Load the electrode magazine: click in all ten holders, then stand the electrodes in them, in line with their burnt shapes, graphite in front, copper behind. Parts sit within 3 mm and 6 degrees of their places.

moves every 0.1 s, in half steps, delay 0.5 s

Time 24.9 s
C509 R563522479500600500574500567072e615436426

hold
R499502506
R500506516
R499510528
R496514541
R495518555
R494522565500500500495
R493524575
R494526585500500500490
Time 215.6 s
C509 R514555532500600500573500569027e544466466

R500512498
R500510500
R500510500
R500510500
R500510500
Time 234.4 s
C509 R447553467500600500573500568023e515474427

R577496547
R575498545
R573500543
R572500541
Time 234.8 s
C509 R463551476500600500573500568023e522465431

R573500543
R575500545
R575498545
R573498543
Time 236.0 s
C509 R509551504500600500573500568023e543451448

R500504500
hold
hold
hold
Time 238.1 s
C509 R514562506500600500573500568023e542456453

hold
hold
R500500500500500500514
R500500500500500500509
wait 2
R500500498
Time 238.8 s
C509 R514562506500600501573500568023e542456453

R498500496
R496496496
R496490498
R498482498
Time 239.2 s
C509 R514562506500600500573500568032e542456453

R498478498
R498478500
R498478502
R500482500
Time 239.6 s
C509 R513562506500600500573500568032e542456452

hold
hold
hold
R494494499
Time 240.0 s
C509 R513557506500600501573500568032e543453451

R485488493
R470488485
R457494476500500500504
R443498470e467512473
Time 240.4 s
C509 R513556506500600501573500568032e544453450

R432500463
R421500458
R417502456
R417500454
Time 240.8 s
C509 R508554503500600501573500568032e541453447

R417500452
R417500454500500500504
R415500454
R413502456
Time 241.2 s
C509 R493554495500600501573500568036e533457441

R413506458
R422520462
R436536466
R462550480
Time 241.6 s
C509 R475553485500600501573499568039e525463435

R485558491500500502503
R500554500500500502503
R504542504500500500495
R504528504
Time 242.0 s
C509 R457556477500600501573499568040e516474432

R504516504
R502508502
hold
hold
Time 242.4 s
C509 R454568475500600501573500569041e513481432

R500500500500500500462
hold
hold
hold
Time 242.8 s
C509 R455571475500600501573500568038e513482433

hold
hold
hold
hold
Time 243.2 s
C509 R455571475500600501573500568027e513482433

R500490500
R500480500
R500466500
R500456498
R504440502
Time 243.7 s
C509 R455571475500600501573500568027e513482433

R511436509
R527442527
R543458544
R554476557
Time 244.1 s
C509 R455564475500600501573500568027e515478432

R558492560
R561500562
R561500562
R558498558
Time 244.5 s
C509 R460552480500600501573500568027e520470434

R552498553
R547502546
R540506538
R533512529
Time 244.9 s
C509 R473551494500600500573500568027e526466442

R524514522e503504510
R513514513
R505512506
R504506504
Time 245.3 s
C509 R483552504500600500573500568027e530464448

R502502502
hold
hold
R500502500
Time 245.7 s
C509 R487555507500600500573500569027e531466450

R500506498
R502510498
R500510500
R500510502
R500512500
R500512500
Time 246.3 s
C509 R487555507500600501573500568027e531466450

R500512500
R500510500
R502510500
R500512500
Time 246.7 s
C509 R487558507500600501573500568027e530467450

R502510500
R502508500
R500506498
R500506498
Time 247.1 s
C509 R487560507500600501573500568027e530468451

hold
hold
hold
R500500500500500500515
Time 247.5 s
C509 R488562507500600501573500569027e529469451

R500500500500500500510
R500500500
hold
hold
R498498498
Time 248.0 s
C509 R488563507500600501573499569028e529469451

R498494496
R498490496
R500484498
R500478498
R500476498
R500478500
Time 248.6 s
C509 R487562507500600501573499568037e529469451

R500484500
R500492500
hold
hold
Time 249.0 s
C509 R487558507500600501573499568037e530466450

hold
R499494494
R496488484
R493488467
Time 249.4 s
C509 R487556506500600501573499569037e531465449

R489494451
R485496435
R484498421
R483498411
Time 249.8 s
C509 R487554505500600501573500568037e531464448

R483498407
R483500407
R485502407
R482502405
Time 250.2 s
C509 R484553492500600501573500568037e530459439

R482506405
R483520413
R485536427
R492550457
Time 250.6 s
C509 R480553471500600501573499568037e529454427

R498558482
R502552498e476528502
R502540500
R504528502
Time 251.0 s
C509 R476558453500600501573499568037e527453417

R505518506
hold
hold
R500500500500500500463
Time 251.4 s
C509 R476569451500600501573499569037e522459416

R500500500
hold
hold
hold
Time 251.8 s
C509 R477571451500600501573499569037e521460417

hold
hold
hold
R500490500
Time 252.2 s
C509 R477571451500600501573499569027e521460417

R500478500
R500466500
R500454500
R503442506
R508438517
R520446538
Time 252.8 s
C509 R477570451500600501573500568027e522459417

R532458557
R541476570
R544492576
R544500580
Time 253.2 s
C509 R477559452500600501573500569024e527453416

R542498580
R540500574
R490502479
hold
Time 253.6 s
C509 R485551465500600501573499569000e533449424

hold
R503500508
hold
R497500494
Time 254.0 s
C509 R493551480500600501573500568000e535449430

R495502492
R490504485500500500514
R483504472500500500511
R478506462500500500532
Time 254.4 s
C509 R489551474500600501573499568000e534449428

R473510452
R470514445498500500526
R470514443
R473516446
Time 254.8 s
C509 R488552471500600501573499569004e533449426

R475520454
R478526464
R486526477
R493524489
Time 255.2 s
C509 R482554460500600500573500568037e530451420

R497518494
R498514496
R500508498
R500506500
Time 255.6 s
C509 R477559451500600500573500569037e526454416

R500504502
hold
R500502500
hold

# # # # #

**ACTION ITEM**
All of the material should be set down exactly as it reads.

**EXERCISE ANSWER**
Load the electrode magazine: click in all ten holders, then stand the electrodes in them, in line with their burnt shapes, graphite in front, copper behind. Parts sit within 3 mm and 6 degrees of their places.

moves every 0.1 s, in half steps, delay 0.5 s

Time 24.9 s
C509 R563522479500600500574500567072e615436426

hold
R499502506
R500506516
R499510528
R496514541
R495518555
R494522565500500500495
R493524575
R494526585500500500490
Time 215.6 s
C509 R514555532500600500573500569027e544466466

R500512498
R500510500
R500510500
R500510500
R500510500
Time 234.4 s
C509 R447553467500600500573500568023e515474427

R577496547
R575498545
R573500543
R572500541
Time 234.8 s
C509 R463551476500600500573500568023e522465431

R573500543
R575500545
R575498545
R573498543
Time 236.0 s
C509 R509551504500600500573500568023e543451448

R500504500
hold
hold
hold
Time 238.1 s
C509 R514562506500600500573500568023e542456453

hold
hold
R500500500500500500514
R500500500500500500509
wait 2
R500500498
Time 238.8 s
C509 R514562506500600501573500568023e542456453

R498500496
R496496496
R496490498
R498482498
Time 239.2 s
C509 R514562506500600500573500568032e542456453

R498478498
R498478500
R498478502
R500482500
Time 239.6 s
C509 R513562506500600500573500568032e542456452

hold
hold
hold
R494494499
Time 240.0 s
C509 R513557506500600501573500568032e543453451

R485488493
R470488485
R457494476500500500504
R443498470e467512473
Time 240.4 s
C509 R513556506500600501573500568032e544453450

R432500463
R421500458
R417502456
R417500454
Time 240.8 s
C509 R508554503500600501573500568032e541453447

R417500452
R417500454500500500504
R415500454
R413502456
Time 241.2 s
C509 R493554495500600501573500568036e533457441

R413506458
R422520462
R436536466
R462550480
Time 241.6 s
C509 R475553485500600501573499568039e525463435

R485558491500500502503
R500554500500500502503
R504542504500500500495
R504528504
Time 242.0 s
C509 R457556477500600501573499568040e516474432

R504516504
R502508502
hold
hold
Time 242.4 s
C509 R454568475500600501573500569041e513481432

R500500500500500500462
hold
hold
hold
Time 242.8 s
C509 R455571475500600501573500568038e513482433

hold
hold
hold
hold
Time 243.2 s
C509 R455571475500600501573500568027e513482433

R500490500
R500480500
R500466500
R500456498
R504440502
Time 243.7 s
C509 R455571475500600501573500568027e513482433

R511436509
R527442527
R543458544
R554476557
Time 244.1 s
C509 R455564475500600501573500568027e515478432

R558492560
R561500562
R561500562
R558498558
Time 244.5 s
C509 R460552480500600501573500568027e520470434

R552498553
R547502546
R540506538
R533512529
Time 244.9 s
C509 R473551494500600500573500568027e526466442

R524514522e503504510
R513514513
R505512506
R504506504
Time 245.3 s
C509 R483552504500600500573500568027e530464448

R502502502
hold
hold
R500502500
Time 245.7 s
C509 R487555507500600500573500569027e531466450

R500506498
R502510498
R500510500
R500510502
R500512500
R500512500
Time 246.3 s
C509 R487555507500600501573500568027e531466450

R500512500
R500510500
R502510500
R500512500
Time 246.7 s
C509 R487558507500600501573500568027e530467450

R502510500
R502508500
R500506498
R500506498
Time 247.1 s
C509 R487560507500600501573500568027e530468451

hold
hold
hold
R500500500500500500515
Time 247.5 s
C509 R488562507500600501573500569027e529469451

R500500500500500500510
R500500500
hold
hold
R498498498
Time 248.0 s
C509 R488563507500600501573499569028e529469451

R498494496
R498490496
R500484498
R500478498
R500476498
R500478500
Time 248.6 s
C509 R487562507500600501573499568037e529469451

R500484500
R500492500
hold
hold
Time 249.0 s
C509 R487558507500600501573499568037e530466450

hold
R499494494
R496488484
R493488467
Time 249.4 s
C509 R487556506500600501573499569037e531465449

R489494451
R485496435
R484498421
R483498411
Time 249.8 s
C509 R487554505500600501573500568037e531464448

R483498407
R483500407
R485502407
R482502405
Time 250.2 s
C509 R484553492500600501573500568037e530459439

R482506405
R483520413
R485536427
R492550457
Time 250.6 s
C509 R480553471500600501573499568037e529454427

R498558482
R502552498e476528502
R502540500
R504528502
Time 251.0 s
C509 R476558453500600501573499568037e527453417

R505518506
hold
hold
R500500500500500500463
Time 251.4 s
C509 R476569451500600501573499569037e522459416

R500500500
hold
hold
hold
Time 251.8 s
C509 R477571451500600501573499569037e521460417

hold
hold
hold
R500490500
Time 252.2 s
C509 R477571451500600501573499569027e521460417

R500478500
R500466500
R500454500
R503442506
R508438517
R520446538
Time 252.8 s
C509 R477570451500600501573500568027e522459417

R532458557
R541476570
R544492576
R544500580
Time 253.2 s
C509 R477559452500600501573500569024e527453416

R542498580
R540500574
R490502479
hold
Time 253.6 s
C509 R485551465500600501573499569000e533449424

hold
R503500508
hold
R497500494
Time 254.0 s
C509 R493551480500600501573500568000e535449430

R495502492
R490504485500500500514
R483504472500500500511
R478506462500500500532
Time 254.4 s
C509 R489551474500600501573499568000e534449428

R473510452
R470514445498500500526
R470514443
R473516446
Time 254.8 s
C509 R488552471500600501573499569004e533449426

R475520454
R478526464
R486526477
R493524489
Time 255.2 s
C509 R482554460500600500573500568037e530451420

R497518494
R498514496
R500508498
R500506500
Time 255.6 s
C509 R477559451500600500573500569037e526454416

R500504502
hold
R500502500
hold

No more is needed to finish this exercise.